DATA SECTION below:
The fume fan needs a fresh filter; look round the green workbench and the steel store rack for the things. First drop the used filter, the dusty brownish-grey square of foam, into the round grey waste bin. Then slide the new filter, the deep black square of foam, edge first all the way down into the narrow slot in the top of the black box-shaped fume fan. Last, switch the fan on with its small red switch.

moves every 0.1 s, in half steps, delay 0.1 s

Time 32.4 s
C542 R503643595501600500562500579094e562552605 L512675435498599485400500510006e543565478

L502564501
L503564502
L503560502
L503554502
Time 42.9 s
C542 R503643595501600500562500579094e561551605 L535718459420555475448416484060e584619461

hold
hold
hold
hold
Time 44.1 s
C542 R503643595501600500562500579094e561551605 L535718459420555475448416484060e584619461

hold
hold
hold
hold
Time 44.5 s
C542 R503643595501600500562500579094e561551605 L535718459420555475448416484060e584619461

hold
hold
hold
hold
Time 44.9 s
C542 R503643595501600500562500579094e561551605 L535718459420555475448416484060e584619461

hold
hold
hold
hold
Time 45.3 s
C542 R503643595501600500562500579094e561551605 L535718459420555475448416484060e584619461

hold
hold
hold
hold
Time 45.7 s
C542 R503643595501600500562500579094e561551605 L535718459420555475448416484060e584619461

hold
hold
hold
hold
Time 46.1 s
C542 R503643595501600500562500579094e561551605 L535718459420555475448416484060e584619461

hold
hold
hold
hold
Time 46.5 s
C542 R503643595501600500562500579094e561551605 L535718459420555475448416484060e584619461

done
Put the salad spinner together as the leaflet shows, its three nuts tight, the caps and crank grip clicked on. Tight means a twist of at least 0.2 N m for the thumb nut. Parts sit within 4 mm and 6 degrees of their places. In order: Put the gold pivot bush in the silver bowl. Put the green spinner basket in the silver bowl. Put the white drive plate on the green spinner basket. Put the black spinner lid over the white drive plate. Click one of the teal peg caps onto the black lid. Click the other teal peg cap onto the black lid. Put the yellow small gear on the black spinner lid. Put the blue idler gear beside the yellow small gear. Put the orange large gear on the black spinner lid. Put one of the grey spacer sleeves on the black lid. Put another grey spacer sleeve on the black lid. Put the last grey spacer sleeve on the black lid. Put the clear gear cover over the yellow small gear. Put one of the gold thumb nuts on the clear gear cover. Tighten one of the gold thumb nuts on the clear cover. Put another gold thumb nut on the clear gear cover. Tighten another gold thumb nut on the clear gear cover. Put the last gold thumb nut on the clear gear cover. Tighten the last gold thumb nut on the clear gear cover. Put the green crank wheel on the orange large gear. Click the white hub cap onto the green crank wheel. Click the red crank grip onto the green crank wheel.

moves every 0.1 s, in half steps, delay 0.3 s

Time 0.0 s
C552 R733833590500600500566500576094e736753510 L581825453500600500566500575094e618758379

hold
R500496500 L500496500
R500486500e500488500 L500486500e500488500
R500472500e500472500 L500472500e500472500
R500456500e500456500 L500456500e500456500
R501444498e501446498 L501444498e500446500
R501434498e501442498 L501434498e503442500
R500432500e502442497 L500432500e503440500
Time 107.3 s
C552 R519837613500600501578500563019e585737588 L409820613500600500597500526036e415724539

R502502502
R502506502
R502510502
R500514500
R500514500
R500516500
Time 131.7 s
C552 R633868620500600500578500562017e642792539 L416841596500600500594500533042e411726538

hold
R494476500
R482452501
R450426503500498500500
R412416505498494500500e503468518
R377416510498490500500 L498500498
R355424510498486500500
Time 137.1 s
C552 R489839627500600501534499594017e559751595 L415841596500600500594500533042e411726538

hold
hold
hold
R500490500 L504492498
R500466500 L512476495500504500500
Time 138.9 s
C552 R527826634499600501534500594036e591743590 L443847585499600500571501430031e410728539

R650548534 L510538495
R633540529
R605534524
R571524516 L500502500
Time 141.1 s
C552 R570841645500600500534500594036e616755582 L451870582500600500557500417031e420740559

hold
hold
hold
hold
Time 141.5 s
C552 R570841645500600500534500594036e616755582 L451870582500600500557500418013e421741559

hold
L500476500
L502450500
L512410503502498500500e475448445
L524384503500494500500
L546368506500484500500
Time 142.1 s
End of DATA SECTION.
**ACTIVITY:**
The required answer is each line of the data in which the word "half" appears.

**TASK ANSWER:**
moves every 0.1 s, in half steps, delay 0.1 s
moves every 0.1 s, in half steps, delay 0.3 s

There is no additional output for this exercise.